Reputation: 3650
I would like to speed up my calculations and obtain results without using loop in function m
. Reproducible example:
N <- 2500
n <- 500
r <- replicate(1000, sample(N, n))
m <- function(r, N) {
ic <- matrix(0, nrow = N, ncol = N)
for (i in 1:ncol(r)) {
p <- r[, i]
ic[p, p] <- ic[p, p] + 1
}
ic
}
system.time(ic <- m(r, N))
# user system elapsed
# 6.25 0.51 6.76
isSymmetric(ic)
# [1] TRUE
In every iteration of for
loop we are dealing with matrix not vector, so how this could be Vectorized?

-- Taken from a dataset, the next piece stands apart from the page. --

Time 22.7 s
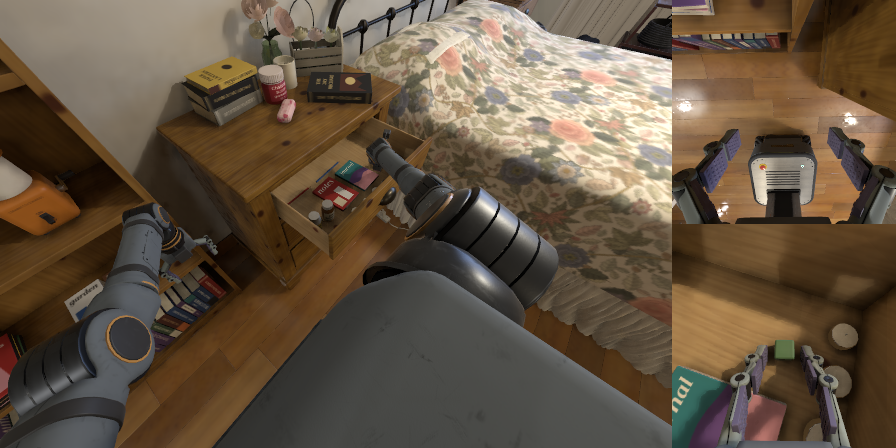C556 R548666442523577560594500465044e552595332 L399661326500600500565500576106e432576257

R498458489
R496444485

@joel.wilson The purpose of this function is to calculate pairwise frequencies of elements. So afterwards we could estimate pairwise inclusion probabilities.

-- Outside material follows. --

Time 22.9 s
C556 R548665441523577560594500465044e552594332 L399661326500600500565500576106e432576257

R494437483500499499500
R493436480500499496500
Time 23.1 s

Thanks to @Khashaa and @alexis_laz. Benchmarks:
> require(rbenchmark)
> benchmark(m(r, N),
+ m1(r, N),
+ mvec(r, N),
+ alexis(r, N),
+ replications = 10, order = "elapsed")
test replications elapsed relative user.self sys.self user.child sys.child
4 alexis(r, N) 10 4.73 1.000 4.63 0.11 NA NA
3 mvec(r, N) 10 5.36 1.133 5.18 0.18 NA NA
2 m1(r, N) 10 5.48 1.159 5.29 0.19 NA NA
1 m(r, N) 10 61.41 12.983 60.43 0.90 NA NA
Upvotes: 7
Views: 438
Reputation: 7373
This should be significantly faster as it avoids operations on double indexing
m1 <- function(r, N) {
ic <- matrix(0, nrow = N, ncol=ncol(r))
for (i in 1:ncol(r)) {
p <- r[, i]
ic[, i][p] <- 1
}
tcrossprod(ic)
}
system.time(ic1 <- m1(r, N))
# user system elapsed
# 0.53 0.01 0.55
all.equal(ic, ic1)
# [1] TRUE
Simple "counting/adding" operations can almost always be vectorized
mvec <- function(r, N) {
ic <- matrix(0, nrow = N, ncol=ncol(r))
i <- rep(1:ncol(r), each=nrow(r))
ic[cbind(as.vector(r), i)] <- 1
tcrossprod(ic)
}
Upvotes: 7